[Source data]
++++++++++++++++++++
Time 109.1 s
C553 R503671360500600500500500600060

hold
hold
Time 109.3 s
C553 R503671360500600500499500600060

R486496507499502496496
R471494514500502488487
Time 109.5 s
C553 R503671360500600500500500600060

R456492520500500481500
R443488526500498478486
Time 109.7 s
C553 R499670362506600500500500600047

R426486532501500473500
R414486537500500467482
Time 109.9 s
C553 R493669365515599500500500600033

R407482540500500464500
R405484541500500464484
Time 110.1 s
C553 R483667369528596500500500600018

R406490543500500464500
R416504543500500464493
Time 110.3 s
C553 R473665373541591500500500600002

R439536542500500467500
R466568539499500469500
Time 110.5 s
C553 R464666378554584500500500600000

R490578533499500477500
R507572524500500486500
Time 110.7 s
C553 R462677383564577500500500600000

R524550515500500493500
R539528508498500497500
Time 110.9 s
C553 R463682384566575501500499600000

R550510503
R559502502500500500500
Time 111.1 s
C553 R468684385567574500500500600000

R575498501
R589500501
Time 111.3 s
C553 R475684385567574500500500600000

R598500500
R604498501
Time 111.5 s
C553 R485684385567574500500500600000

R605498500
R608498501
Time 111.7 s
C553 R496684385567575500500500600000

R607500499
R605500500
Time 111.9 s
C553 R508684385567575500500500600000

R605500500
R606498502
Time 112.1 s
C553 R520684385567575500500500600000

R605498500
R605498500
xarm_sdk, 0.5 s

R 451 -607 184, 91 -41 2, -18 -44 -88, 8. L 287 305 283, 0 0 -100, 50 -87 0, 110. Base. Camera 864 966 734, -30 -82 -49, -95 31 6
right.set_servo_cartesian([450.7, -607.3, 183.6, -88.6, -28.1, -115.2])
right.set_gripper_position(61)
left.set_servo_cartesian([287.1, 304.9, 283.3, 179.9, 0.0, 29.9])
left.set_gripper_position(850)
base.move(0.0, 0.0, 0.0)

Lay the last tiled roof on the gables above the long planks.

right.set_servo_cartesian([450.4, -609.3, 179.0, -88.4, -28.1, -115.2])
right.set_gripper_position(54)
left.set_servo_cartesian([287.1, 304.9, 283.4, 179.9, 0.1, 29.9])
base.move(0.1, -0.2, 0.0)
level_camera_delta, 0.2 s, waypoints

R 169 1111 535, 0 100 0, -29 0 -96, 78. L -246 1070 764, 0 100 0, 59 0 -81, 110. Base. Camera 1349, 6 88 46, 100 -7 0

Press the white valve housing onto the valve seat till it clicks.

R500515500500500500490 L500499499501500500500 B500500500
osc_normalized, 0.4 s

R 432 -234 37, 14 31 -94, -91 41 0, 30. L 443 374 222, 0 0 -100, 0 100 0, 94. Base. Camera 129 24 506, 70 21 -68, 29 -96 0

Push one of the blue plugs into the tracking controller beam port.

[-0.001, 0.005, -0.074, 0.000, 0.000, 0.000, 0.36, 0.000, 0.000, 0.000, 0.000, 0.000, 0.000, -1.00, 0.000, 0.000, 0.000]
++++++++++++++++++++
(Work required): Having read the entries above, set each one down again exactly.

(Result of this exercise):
Time 109.1 s
C553 R503671360500600500500500600060

hold
hold
Time 109.3 s
C553 R503671360500600500499500600060

R486496507499502496496
R471494514500502488487
Time 109.5 s
C553 R503671360500600500500500600060

R456492520500500481500
R443488526500498478486
Time 109.7 s
C553 R499670362506600500500500600047

R426486532501500473500
R414486537500500467482
Time 109.9 s
C553 R493669365515599500500500600033

R407482540500500464500
R405484541500500464484
Time 110.1 s
C553 R483667369528596500500500600018

R406490543500500464500
R416504543500500464493
Time 110.3 s
C553 R473665373541591500500500600002

R439536542500500467500
R466568539499500469500
Time 110.5 s
C553 R464666378554584500500500600000

R490578533499500477500
R507572524500500486500
Time 110.7 s
C553 R462677383564577500500500600000

R524550515500500493500
R539528508498500497500
Time 110.9 s
C553 R463682384566575501500499600000

R550510503
R559502502500500500500
Time 111.1 s
C553 R468684385567574500500500600000

R575498501
R589500501
Time 111.3 s
C553 R475684385567574500500500600000

R598500500
R604498501
Time 111.5 s
C553 R485684385567574500500500600000

R605498500
R608498501
Time 111.7 s
C553 R496684385567575500500500600000

R607500499
R605500500
Time 111.9 s
C553 R508684385567575500500500600000

R605500500
R606498502
Time 112.1 s
C553 R520684385567575500500500600000

R605498500
R605498500
xarm_sdk, 0.5 s

R 451 -607 184, 91 -41 2, -18 -44 -88, 8. L 287 305 283, 0 0 -100, 50 -87 0, 110. Base. Camera 864 966 734, -30 -82 -49, -95 31 6
right.set_servo_cartesian([450.7, -607.3, 183.6, -88.6, -28.1, -115.2])
right.set_gripper_position(61)
left.set_servo_cartesian([287.1, 304.9, 283.3, 179.9, 0.0, 29.9])
left.set_gripper_position(850)
base.move(0.0, 0.0, 0.0)

Lay the last tiled roof on the gables above the long planks.

right.set_servo_cartesian([450.4, -609.3, 179.0, -88.4, -28.1, -115.2])
right.set_gripper_position(54)
left.set_servo_cartesian([287.1, 304.9, 283.4, 179.9, 0.1, 29.9])
base.move(0.1, -0.2, 0.0)
level_camera_delta, 0.2 s, waypoints

R 169 1111 535, 0 100 0, -29 0 -96, 78. L -246 1070 764, 0 100 0, 59 0 -81, 110. Base. Camera 1349, 6 88 46, 100 -7 0

Press the white valve housing onto the valve seat till it clicks.

R500515500500500500490 L500499499501500500500 B500500500
osc_normalized, 0.4 s

R 432 -234 37, 14 31 -94, -91 41 0, 30. L 443 374 222, 0 0 -100, 0 100 0, 94. Base. Camera 129 24 506, 70 21 -68, 29 -96 0

Push one of the blue plugs into the tracking controller beam port.

[-0.001, 0.005, -0.074, 0.000, 0.000, 0.000, 0.36, 0.000, 0.000, 0.000, 0.000, 0.000, 0.000, -1.00, 0.000, 0.000, 0.000]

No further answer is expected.